The WorkManager controls the data selection and ensures that lots created by the BatchIterator are transferred to the LotSlicer.

In a Java EE environment, the WorkManager with advantage is a Stateless Session Bean, which usually runs without a transaction to avoid potential problems with possible transaction-timeouts, if longer durations are expected or the batch program needs to be turned "suspendable".

The BatchIterator is called by the WorkManager for as long as it takes to subdivide the whole batch into lots and slices. The WorkManager calls the LotSlicer for every lot it receives from the BatchIterator. Additionally, progress information and status updates are being returned to the management layer.

BatchIterator

The BatchIterator subdivides the whole batch into lots and slices.

The BatchIterator is a Java SE POJO that is called by the WorkManager in a stateful way.

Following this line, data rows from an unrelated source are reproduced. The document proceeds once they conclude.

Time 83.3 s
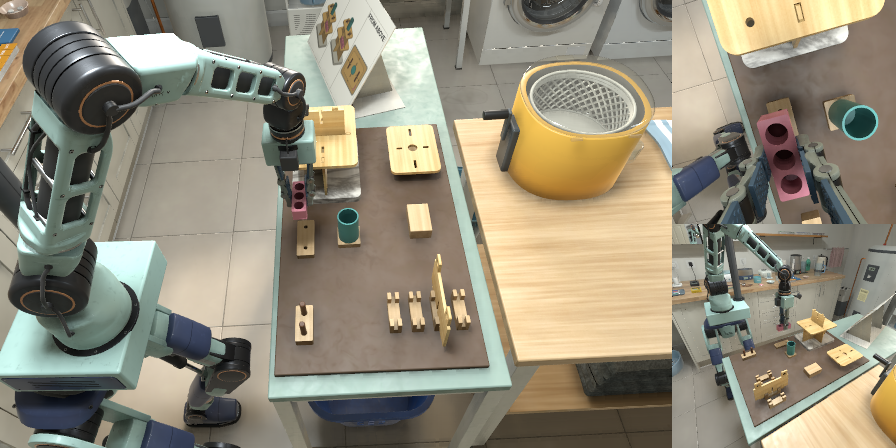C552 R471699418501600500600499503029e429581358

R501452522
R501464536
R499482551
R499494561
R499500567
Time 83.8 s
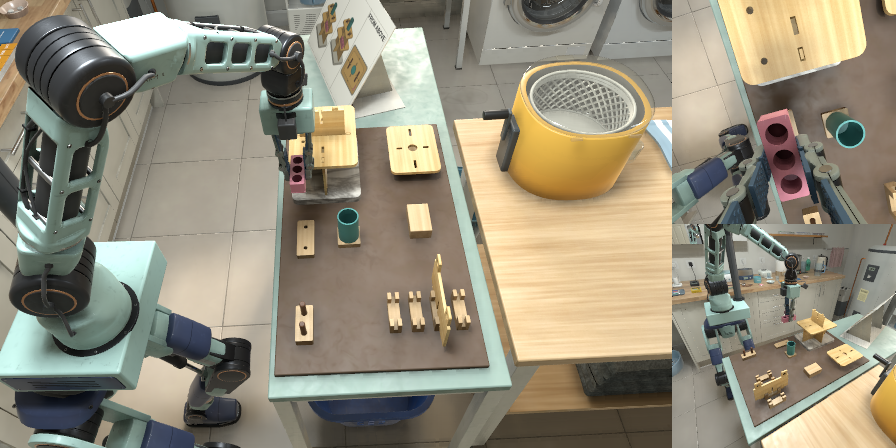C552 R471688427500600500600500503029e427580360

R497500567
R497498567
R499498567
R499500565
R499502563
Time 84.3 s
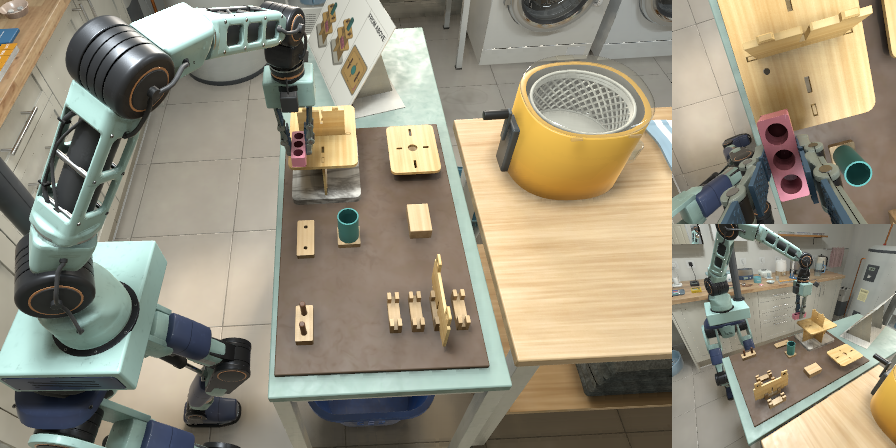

Following the initialization, the WorkManager calls up a lot for as long as it takes for the batch to be completely subdivided.

The data selection takes place via the BusinessLogic or Persistence layer.

LotSlicer

The LotSlicer sends the the slices contained in a lots to the message queue and thus creates a JMS based slice-message for each slice.

The LotSlicer is a Java EE Stateless Session Bean with a REQUIRES_NEW transaction-attribute, as it has to be guaranteed, that all slices of a given lot are written in one transaction.

MessageQueue

The JMS MessageQueue stores the slice-messages until they are processed by the MessageListener.

The JMS Standard defines the interfaces, the queue itself is provided by a manufacturer specific JMS Provider .

As part of an applications server, a JMS-provider-specific message consumer reads a slice-message and subsequently sends it to the MessageListener in a transaction.

MessageListener

The MessageListener removes the JMS "coat" of the SliceMessage and calls up the SliceWorker with the included SliceContext.

The MessageListener is a Java EE Message Driven Bean (MDB) which also takes over several control features like logging of slice-runs or control of the ConsumeOnException-behavior.

Slice Worker

The SliceWorker is responsible for the processing of a whole slice.

The SliceWorker is a Java EE Stateless Session Bean and assures the data consistency of the records of the slice with the correct transaction control.

To achieve this, the SliceWorker sends every record contained in the slice to the RecordProcessor. If problems occur during processing, the SliceWorker defines the ConsumeOnException behavior.

The SliceWorker can be replaced by a SliceProcessor, if the processing takes place without a RecordProcessor.

RecordProcessor

The actual processing of a record for a batch program takes place in the RecordProcessor.

Here, too, a Java EE Stateless Session Bean is used, as this allows for certain behaviors to be achieved in case of processing errors. If transaction attributes are chosen smartly, this can be achieved without damaging the data consistency.

The RecordProcessor processes one or more records using features of the BusinessLogic or the Persistence layer.

Processing Varianten

As already described in the fundamentals of robustness , the idempotence of a batch program takes an important role in daily operations. If a program can be restarted automatically by ensuring data consistency in case of a break-down or if even a All-Or-Nothing strategy was implemented, then it might be the best solution to fail the processing of faulty slices.

For the Consume-On-Exception strategy, the JMS message is not returned to the JMS queue in case of an error, but the message is consciously consumed. This fact and the resulting determining factors are being logged in the job protocol accordingly. The information in the job protocol allows for adjustment procedures to be performed which in turn correct the technical data. Afterwards, a so called "follow-up" can be planned and executed, if necessary.

A special case of the Consume-On-Exception strategy is the Max-Worker-Run strategy. For this strategy the JMS message is consumed directly after the start of the MDB (meaning, without an exception occurring beforehand) if the slice to be processed has exceeded a specific number of worker-runs.